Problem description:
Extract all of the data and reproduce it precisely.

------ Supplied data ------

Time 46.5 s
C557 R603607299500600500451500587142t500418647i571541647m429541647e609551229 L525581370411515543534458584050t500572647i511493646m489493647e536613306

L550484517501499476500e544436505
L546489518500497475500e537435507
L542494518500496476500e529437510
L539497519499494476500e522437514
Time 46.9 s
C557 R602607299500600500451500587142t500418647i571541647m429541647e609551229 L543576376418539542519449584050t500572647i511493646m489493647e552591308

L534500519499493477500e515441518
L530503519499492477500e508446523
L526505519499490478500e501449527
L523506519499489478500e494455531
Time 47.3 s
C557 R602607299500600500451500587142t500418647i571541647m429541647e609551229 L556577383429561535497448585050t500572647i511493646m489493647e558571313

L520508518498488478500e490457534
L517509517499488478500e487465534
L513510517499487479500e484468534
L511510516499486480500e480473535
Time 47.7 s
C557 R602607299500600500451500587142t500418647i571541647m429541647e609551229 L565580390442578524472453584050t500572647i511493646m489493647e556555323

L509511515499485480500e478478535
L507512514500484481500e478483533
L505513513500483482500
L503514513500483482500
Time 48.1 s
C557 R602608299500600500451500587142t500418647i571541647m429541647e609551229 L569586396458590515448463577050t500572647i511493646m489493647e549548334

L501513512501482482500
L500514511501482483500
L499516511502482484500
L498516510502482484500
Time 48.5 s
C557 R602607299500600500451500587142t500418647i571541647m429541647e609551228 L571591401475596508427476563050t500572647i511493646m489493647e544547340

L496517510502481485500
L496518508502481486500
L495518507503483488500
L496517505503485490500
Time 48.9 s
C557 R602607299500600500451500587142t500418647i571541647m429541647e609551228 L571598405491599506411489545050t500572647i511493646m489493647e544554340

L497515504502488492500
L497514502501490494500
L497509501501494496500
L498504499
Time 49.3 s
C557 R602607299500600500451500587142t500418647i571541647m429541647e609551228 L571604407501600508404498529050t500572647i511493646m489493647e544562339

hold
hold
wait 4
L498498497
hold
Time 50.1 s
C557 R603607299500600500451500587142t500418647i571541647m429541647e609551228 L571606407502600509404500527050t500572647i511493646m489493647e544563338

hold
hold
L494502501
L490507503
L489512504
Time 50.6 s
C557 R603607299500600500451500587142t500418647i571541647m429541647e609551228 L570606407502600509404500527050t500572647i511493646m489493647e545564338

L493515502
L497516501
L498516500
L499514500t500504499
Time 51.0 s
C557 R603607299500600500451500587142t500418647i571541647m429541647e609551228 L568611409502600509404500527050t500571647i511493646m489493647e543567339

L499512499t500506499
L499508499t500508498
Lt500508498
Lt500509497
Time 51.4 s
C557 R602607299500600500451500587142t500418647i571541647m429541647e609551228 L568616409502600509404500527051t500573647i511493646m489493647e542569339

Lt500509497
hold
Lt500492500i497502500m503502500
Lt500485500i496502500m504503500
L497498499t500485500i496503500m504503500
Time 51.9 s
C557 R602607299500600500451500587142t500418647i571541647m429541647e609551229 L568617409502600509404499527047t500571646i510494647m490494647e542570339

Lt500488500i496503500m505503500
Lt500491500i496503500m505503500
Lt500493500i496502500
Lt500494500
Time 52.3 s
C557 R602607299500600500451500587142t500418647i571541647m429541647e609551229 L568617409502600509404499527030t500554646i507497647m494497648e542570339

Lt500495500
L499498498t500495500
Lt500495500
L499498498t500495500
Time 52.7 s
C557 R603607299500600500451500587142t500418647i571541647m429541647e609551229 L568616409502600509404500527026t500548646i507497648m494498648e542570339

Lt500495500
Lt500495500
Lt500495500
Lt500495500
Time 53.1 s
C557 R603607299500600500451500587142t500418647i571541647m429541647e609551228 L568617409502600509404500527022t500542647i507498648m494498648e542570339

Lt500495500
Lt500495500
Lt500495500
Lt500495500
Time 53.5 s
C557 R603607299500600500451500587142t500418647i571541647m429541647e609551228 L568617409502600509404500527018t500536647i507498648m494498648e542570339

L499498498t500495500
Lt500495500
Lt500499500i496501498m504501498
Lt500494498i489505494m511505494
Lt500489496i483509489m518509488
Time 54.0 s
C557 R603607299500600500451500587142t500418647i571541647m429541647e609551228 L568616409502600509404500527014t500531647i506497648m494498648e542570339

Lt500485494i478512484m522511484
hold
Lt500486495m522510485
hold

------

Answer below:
Time 46.5 s
C557 R603607299500600500451500587142t500418647i571541647m429541647e609551229 L525581370411515543534458584050t500572647i511493646m489493647e536613306

L550484517501499476500e544436505
L546489518500497475500e537435507
L542494518500496476500e529437510
L539497519499494476500e522437514
Time 46.9 s
C557 R602607299500600500451500587142t500418647i571541647m429541647e609551229 L543576376418539542519449584050t500572647i511493646m489493647e552591308

L534500519499493477500e515441518
L530503519499492477500e508446523
L526505519499490478500e501449527
L523506519499489478500e494455531
Time 47.3 s
C557 R602607299500600500451500587142t500418647i571541647m429541647e609551229 L556577383429561535497448585050t500572647i511493646m489493647e558571313

L520508518498488478500e490457534
L517509517499488478500e487465534
L513510517499487479500e484468534
L511510516499486480500e480473535
Time 47.7 s
C557 R602607299500600500451500587142t500418647i571541647m429541647e609551229 L565580390442578524472453584050t500572647i511493646m489493647e556555323

L509511515499485480500e478478535
L507512514500484481500e478483533
L505513513500483482500
L503514513500483482500
Time 48.1 s
C557 R602608299500600500451500587142t500418647i571541647m429541647e609551229 L569586396458590515448463577050t500572647i511493646m489493647e549548334

L501513512501482482500
L500514511501482483500
L499516511502482484500
L498516510502482484500
Time 48.5 s
C557 R602607299500600500451500587142t500418647i571541647m429541647e609551228 L571591401475596508427476563050t500572647i511493646m489493647e544547340

L496517510502481485500
L496518508502481486500
L495518507503483488500
L496517505503485490500
Time 48.9 s
C557 R602607299500600500451500587142t500418647i571541647m429541647e609551228 L571598405491599506411489545050t500572647i511493646m489493647e544554340

L497515504502488492500
L497514502501490494500
L497509501501494496500
L498504499
Time 49.3 s
C557 R602607299500600500451500587142t500418647i571541647m429541647e609551228 L571604407501600508404498529050t500572647i511493646m489493647e544562339

hold
hold
wait 4
L498498497
hold
Time 50.1 s
C557 R603607299500600500451500587142t500418647i571541647m429541647e609551228 L571606407502600509404500527050t500572647i511493646m489493647e544563338

hold
hold
L494502501
L490507503
L489512504
Time 50.6 s
C557 R603607299500600500451500587142t500418647i571541647m429541647e609551228 L570606407502600509404500527050t500572647i511493646m489493647e545564338

L493515502
L497516501
L498516500
L499514500t500504499
Time 51.0 s
C557 R603607299500600500451500587142t500418647i571541647m429541647e609551228 L568611409502600509404500527050t500571647i511493646m489493647e543567339

L499512499t500506499
L499508499t500508498
Lt500508498
Lt500509497
Time 51.4 s
C557 R602607299500600500451500587142t500418647i571541647m429541647e609551228 L568616409502600509404500527051t500573647i511493646m489493647e542569339

Lt500509497
hold
Lt500492500i497502500m503502500
Lt500485500i496502500m504503500
L497498499t500485500i496503500m504503500
Time 51.9 s
C557 R602607299500600500451500587142t500418647i571541647m429541647e609551229 L568617409502600509404499527047t500571646i510494647m490494647e542570339

Lt500488500i496503500m505503500
Lt500491500i496503500m505503500
Lt500493500i496502500
Lt500494500
Time 52.3 s
C557 R602607299500600500451500587142t500418647i571541647m429541647e609551229 L568617409502600509404499527030t500554646i507497647m494497648e542570339

Lt500495500
L499498498t500495500
Lt500495500
L499498498t500495500
Time 52.7 s
C557 R603607299500600500451500587142t500418647i571541647m429541647e609551229 L568616409502600509404500527026t500548646i507497648m494498648e542570339

Lt500495500
Lt500495500
Lt500495500
Lt500495500
Time 53.1 s
C557 R603607299500600500451500587142t500418647i571541647m429541647e609551228 L568617409502600509404500527022t500542647i507498648m494498648e542570339

Lt500495500
Lt500495500
Lt500495500
Lt500495500
Time 53.5 s
C557 R603607299500600500451500587142t500418647i571541647m429541647e609551228 L568617409502600509404500527018t500536647i507498648m494498648e542570339

L499498498t500495500
Lt500495500
Lt500499500i496501498m504501498
Lt500494498i489505494m511505494
Lt500489496i483509489m518509488
Time 54.0 s
C557 R603607299500600500451500587142t500418647i571541647m429541647e609551228 L568616409502600509404500527014t500531647i506497648m494498648e542570339

Lt500485494i478512484m522511484
hold
Lt500486495m522510485
hold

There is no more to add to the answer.